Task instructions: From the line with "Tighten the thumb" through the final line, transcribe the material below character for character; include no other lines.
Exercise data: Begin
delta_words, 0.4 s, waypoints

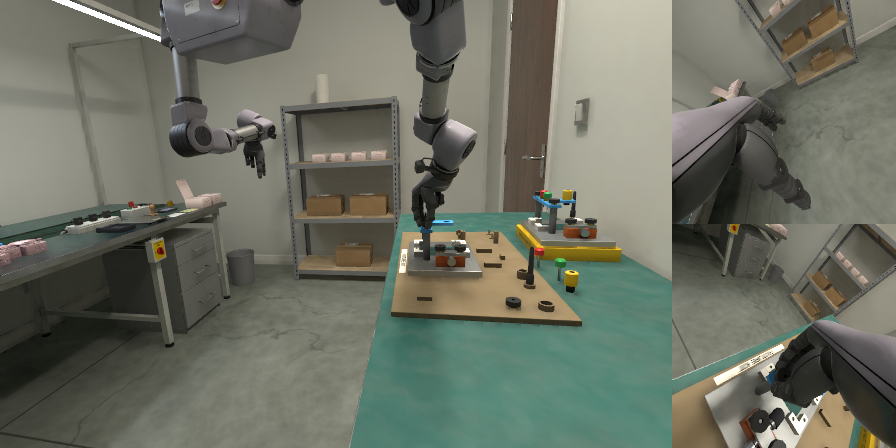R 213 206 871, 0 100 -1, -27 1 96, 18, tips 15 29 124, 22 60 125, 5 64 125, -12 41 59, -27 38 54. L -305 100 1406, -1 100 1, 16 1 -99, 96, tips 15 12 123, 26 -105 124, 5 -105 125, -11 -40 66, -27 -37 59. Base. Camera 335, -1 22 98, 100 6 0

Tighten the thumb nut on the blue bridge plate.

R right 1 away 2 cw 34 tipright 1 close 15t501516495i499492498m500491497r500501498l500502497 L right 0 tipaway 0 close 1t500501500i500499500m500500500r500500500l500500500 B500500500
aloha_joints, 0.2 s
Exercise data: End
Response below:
Tighten the thumb nut on the blue bridge plate.

R right 1 away 2 cw 34 tipright 1 close 15t501516495i499492498m500491497r500501498l500502497 L right 0 tipaway 0 close 1t500501500i500499500m500500500r500500500l500500500 B500500500
aloha_joints, 0.2 s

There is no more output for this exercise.